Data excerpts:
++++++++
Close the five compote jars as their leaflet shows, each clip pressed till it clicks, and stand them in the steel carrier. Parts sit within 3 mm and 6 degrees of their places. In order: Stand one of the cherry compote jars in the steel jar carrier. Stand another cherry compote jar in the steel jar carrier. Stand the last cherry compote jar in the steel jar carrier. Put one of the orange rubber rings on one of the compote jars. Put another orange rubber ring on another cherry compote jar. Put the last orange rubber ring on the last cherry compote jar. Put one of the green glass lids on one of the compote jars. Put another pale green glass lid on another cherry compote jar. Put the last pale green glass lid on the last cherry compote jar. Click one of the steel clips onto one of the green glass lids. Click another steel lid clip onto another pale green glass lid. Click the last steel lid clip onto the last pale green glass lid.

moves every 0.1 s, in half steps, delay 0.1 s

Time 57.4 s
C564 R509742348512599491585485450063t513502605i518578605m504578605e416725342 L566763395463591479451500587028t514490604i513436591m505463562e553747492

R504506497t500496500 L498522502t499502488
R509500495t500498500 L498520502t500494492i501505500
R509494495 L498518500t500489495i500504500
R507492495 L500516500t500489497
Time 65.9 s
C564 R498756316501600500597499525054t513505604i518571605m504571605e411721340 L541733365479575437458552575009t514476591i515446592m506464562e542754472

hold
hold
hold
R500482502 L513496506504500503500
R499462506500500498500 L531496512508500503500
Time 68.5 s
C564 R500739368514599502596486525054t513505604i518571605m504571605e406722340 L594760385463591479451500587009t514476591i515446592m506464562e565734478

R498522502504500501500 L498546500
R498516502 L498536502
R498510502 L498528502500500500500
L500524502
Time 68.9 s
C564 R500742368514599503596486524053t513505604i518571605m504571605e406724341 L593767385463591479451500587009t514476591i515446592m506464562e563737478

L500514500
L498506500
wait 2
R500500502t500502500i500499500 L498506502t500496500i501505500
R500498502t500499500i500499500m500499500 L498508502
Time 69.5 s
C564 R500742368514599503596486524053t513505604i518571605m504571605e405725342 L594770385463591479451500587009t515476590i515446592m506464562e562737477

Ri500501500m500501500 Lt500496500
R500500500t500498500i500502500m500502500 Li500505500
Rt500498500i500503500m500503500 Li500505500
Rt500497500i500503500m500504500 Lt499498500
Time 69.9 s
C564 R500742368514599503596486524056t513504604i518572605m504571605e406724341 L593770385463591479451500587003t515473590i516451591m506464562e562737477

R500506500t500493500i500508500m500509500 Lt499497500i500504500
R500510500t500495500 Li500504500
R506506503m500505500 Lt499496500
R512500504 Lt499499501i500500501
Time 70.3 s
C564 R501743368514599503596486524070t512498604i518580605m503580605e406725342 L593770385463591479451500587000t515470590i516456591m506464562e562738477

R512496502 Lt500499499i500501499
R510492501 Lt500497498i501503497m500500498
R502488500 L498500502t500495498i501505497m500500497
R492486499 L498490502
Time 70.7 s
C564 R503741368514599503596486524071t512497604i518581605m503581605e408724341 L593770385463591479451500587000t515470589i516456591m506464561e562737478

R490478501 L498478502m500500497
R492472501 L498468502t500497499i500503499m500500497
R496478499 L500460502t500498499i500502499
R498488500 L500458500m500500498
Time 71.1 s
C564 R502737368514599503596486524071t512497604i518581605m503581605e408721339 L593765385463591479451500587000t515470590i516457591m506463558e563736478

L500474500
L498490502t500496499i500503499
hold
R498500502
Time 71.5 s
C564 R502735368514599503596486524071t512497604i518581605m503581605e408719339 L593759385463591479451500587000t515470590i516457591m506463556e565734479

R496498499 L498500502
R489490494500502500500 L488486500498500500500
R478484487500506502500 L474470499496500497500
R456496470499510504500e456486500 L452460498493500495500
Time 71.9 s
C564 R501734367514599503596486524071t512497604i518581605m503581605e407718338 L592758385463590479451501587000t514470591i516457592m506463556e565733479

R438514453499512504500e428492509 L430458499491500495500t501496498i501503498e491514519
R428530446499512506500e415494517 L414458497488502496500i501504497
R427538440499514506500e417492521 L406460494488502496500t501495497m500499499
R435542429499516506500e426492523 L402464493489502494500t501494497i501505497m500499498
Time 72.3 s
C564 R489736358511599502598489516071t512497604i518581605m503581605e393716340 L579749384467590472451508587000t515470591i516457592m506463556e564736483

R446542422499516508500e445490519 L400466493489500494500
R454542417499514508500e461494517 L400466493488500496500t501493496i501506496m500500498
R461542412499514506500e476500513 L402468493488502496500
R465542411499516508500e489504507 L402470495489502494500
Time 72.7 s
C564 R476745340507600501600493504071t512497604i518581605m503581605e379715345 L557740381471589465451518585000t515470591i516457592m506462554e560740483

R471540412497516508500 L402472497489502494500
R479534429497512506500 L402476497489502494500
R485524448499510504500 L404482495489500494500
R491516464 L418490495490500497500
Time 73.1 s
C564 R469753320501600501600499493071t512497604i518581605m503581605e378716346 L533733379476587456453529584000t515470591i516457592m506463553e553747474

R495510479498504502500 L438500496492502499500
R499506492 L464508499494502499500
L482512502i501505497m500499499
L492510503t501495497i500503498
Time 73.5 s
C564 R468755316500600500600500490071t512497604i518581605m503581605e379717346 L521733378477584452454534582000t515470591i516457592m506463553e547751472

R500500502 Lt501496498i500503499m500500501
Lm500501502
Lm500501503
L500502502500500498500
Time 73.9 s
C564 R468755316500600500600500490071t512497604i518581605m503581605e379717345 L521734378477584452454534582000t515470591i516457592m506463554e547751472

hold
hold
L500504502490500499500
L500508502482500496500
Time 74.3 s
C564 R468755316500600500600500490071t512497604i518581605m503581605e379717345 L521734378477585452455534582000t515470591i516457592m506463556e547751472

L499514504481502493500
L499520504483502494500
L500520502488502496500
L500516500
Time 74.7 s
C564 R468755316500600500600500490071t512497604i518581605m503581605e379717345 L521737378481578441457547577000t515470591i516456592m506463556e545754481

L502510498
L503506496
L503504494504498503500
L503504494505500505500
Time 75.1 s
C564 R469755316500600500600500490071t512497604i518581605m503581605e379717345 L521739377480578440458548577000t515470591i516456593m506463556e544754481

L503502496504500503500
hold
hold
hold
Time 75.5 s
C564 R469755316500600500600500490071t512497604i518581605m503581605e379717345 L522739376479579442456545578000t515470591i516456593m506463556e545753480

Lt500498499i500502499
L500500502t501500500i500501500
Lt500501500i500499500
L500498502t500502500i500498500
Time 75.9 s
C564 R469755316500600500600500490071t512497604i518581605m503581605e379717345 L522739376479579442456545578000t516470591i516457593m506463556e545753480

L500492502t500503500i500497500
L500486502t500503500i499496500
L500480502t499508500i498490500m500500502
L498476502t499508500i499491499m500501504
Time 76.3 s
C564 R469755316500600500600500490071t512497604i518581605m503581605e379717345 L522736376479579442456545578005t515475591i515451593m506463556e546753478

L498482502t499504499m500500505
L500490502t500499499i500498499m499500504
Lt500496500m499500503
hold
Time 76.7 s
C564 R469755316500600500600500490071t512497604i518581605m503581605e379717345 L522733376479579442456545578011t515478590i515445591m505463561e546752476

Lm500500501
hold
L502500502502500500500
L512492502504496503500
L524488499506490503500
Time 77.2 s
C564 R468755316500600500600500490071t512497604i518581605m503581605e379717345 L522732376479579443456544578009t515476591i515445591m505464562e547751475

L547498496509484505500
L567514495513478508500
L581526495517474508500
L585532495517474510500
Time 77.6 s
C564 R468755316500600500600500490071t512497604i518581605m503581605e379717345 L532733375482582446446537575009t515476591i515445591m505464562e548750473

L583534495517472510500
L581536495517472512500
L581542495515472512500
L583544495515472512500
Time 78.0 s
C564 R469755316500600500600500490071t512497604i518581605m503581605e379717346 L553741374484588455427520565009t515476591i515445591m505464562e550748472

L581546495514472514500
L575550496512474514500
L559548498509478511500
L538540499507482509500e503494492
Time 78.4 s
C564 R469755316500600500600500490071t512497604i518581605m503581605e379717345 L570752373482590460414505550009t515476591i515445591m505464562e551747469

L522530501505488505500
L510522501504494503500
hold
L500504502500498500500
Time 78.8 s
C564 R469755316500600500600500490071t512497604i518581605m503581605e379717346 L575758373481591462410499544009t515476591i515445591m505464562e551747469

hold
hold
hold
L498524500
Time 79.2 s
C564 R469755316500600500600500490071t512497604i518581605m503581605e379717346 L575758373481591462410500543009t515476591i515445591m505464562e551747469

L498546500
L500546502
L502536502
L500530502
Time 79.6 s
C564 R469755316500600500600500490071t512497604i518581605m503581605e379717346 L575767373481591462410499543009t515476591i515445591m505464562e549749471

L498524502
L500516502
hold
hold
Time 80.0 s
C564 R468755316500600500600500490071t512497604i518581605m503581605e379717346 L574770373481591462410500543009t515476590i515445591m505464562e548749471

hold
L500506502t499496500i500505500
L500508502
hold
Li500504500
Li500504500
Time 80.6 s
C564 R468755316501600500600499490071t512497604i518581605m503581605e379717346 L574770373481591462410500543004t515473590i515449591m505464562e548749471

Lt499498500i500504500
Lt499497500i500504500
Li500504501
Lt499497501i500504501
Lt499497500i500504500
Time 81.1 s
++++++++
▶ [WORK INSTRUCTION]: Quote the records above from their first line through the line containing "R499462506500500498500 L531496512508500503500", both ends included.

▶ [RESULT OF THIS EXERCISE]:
Close the five compote jars as their leaflet shows, each clip pressed till it clicks, and stand them in the steel carrier. Parts sit within 3 mm and 6 degrees of their places. In order: Stand one of the cherry compote jars in the steel jar carrier. Stand another cherry compote jar in the steel jar carrier. Stand the last cherry compote jar in the steel jar carrier. Put one of the orange rubber rings on one of the compote jars. Put another orange rubber ring on another cherry compote jar. Put the last orange rubber ring on the last cherry compote jar. Put one of the green glass lids on one of the compote jars. Put another pale green glass lid on another cherry compote jar. Put the last pale green glass lid on the last cherry compote jar. Click one of the steel clips onto one of the green glass lids. Click another steel lid clip onto another pale green glass lid. Click the last steel lid clip onto the last pale green glass lid.

moves every 0.1 s, in half steps, delay 0.1 s

Time 57.4 s
C564 R509742348512599491585485450063t513502605i518578605m504578605e416725342 L566763395463591479451500587028t514490604i513436591m505463562e553747492

R504506497t500496500 L498522502t499502488
R509500495t500498500 L498520502t500494492i501505500
R509494495 L498518500t500489495i500504500
R507492495 L500516500t500489497
Time 65.9 s
C564 R498756316501600500597499525054t513505604i518571605m504571605e411721340 L541733365479575437458552575009t514476591i515446592m506464562e542754472

hold
hold
hold
R500482502 L513496506504500503500
R499462506500500498500 L531496512508500503500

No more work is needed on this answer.